A former presidential aspirant of the All Progressives Congress, Gbenga Olawepo-Hashim, has advised politicians to shun ethnoreligious campaigns that could spike violence as the elections drew nigh.
According to The Punch, Olawepo-Hashim gave the advice as the campaign for the 2023 elections begins to generate political volatility.
The APC chieftain who was the presidential candidate of the Trust Party in the 2019 election, gave the advice in a statement in Abuja on Tuesday.
According to him the candidates and their campaign organisations were complicating the ethnic and religious tensions in Nigeria in their efforts to win votes in 2023.
Olawepo-Hashim said most of the campaigners were churning out messages with ethnic and religious nuances, adding that “our polity has never descended this low since our independence as a nation and since our return to democratic rule in 1999.”
He recalled that in the First and Second Republics, the political parties were identified and known by their plans, programmes and principles, unlike the present situation where contestants “are busy talking about tribe, creed and crowd they can parade on the streets.”
“It is time for the leaders of the various political parties to check the activities of their campaigns where their messages seem to undermine our national unity. The Independent National Electoral Commission, National Orientation Agency and other relevant state institutions must step up their games,” he stated.

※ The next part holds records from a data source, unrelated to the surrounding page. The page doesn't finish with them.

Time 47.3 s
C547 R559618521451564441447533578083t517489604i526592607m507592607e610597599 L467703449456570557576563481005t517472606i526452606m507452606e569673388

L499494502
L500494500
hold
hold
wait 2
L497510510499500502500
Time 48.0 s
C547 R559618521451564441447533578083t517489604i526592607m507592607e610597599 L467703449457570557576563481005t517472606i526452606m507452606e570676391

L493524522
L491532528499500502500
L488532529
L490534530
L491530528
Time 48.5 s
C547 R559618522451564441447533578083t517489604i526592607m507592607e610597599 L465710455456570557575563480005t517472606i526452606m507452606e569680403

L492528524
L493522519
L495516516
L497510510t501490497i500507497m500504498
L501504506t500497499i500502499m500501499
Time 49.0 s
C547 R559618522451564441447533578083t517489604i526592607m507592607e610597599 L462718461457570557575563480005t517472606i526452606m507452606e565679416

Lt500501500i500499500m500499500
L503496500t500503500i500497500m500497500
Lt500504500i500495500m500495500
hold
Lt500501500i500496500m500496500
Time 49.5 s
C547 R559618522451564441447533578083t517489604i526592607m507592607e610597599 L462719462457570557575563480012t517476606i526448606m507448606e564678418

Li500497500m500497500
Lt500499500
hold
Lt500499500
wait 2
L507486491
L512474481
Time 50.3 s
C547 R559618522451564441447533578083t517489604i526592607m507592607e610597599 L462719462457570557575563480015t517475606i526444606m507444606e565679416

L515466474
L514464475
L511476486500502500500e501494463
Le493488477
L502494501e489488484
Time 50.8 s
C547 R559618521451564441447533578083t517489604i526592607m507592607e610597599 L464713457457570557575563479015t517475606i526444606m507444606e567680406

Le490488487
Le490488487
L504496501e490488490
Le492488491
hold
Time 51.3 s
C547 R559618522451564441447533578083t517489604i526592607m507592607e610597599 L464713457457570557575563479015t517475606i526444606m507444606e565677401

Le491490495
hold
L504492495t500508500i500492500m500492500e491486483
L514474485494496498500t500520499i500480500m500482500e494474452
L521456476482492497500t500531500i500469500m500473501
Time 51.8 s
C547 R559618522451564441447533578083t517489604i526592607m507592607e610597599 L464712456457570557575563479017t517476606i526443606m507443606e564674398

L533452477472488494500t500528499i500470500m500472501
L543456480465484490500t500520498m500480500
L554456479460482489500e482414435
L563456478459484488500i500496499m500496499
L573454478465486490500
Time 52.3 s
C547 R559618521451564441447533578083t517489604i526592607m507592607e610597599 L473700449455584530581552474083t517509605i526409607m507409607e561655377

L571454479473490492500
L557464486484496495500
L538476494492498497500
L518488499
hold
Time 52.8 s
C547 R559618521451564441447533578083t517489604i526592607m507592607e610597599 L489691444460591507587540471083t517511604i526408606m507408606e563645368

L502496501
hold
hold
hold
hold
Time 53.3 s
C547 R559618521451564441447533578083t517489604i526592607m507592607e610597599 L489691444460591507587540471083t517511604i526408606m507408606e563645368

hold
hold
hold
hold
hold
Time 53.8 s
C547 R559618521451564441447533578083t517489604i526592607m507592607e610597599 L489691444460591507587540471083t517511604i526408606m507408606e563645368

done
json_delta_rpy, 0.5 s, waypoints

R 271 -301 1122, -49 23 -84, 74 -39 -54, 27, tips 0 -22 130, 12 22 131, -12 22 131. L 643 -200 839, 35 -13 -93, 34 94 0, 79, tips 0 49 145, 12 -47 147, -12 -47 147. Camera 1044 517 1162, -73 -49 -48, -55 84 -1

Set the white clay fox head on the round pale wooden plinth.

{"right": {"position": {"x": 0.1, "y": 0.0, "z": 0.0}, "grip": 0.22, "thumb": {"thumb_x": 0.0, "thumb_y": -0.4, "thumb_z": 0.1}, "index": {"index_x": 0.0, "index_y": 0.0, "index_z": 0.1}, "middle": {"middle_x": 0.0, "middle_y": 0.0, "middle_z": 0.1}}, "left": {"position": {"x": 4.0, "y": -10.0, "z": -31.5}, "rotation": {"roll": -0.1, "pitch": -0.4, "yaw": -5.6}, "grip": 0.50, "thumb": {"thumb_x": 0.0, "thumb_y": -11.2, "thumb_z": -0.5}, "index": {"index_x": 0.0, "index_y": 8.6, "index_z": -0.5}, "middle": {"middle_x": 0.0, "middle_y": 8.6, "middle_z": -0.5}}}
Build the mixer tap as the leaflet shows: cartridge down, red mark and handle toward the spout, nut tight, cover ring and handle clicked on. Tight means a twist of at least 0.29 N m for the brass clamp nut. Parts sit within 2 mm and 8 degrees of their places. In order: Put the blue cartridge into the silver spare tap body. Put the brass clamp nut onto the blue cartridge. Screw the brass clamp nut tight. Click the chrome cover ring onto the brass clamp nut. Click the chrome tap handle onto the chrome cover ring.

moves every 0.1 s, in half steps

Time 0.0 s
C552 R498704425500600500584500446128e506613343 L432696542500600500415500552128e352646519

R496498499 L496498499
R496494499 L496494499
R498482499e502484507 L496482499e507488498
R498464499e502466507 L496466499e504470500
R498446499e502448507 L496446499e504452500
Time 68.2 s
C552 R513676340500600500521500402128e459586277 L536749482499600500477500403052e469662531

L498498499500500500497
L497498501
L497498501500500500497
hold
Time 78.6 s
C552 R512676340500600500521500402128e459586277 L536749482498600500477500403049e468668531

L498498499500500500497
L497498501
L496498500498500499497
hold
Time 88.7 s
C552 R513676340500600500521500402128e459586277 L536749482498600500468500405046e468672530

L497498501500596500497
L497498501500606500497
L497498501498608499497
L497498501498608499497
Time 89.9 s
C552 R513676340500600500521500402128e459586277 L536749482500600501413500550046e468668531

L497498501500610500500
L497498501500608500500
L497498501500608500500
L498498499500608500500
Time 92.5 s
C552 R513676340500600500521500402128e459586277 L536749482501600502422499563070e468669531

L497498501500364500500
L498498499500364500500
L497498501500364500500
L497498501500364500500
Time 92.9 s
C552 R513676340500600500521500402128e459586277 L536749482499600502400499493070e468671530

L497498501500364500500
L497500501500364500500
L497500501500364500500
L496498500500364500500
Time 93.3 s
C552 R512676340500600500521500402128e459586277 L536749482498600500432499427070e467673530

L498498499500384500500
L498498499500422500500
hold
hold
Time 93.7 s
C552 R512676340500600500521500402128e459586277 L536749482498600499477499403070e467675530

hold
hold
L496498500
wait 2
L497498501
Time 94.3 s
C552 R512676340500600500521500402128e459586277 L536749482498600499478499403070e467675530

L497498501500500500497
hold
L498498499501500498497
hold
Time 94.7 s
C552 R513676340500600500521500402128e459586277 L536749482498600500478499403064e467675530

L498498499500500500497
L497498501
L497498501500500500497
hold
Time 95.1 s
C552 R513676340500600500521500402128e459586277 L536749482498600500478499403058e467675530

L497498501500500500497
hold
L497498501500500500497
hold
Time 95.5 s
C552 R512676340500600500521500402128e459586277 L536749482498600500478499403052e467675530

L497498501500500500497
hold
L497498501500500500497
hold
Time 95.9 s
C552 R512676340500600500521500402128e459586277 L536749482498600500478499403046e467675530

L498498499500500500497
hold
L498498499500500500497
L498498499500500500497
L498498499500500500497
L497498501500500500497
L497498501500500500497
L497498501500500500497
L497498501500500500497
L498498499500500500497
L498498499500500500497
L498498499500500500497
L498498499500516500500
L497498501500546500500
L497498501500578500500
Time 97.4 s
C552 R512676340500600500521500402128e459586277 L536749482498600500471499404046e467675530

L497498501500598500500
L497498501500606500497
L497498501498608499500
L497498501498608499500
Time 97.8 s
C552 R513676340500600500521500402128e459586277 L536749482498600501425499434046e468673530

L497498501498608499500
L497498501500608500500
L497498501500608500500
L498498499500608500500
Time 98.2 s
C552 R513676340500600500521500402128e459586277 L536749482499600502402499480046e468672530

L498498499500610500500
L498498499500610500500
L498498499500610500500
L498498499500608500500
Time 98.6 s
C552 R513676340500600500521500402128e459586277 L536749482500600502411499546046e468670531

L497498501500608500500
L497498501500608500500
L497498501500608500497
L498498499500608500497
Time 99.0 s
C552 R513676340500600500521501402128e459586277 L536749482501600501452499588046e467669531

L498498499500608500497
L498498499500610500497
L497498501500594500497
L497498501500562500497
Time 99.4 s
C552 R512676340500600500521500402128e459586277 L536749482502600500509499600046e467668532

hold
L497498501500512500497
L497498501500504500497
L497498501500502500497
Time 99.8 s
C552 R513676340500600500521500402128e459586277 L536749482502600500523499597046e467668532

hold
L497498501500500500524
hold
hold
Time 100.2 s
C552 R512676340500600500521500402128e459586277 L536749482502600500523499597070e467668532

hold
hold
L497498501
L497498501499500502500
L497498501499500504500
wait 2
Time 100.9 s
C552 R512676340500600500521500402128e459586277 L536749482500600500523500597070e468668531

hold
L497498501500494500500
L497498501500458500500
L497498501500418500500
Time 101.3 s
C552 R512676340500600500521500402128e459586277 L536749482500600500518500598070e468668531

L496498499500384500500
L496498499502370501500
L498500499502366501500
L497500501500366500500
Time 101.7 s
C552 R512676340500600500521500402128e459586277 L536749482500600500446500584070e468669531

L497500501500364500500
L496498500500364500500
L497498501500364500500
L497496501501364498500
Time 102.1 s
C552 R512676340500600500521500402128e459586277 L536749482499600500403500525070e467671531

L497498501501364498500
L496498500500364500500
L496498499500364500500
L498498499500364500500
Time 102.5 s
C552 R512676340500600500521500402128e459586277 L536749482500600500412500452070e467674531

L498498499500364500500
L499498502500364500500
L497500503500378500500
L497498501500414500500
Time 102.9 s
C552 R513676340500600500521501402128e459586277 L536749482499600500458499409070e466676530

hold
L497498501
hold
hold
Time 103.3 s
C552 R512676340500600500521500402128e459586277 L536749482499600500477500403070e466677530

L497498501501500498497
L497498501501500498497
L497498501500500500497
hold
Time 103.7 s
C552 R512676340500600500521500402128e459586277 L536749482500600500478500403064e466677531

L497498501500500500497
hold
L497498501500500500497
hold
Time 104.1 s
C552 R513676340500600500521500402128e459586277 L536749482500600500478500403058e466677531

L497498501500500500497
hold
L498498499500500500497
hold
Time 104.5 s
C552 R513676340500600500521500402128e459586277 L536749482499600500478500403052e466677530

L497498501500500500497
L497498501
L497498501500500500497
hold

He said what serious-minded Nigerians were interested in was how to get Nigeria back as a major player in the remaining short time of fossil fuel as a dominant energy source and how to immediately resolve the debt to revenue crisis.
Olawepo-Hashim also called on politicians to focus on “the fiscal plan to tame the cost-pushed inflation, high unemployment rate, insecurity and burgeoning poverty pandemic.”
Commenting on the skirmishes between the political parties, the Convener of the United Global Resolve for Peace, Olaseni Shalom, commended INEC for calling for a meeting with them, noting that candidates are resorting to harmful tribal sentiments.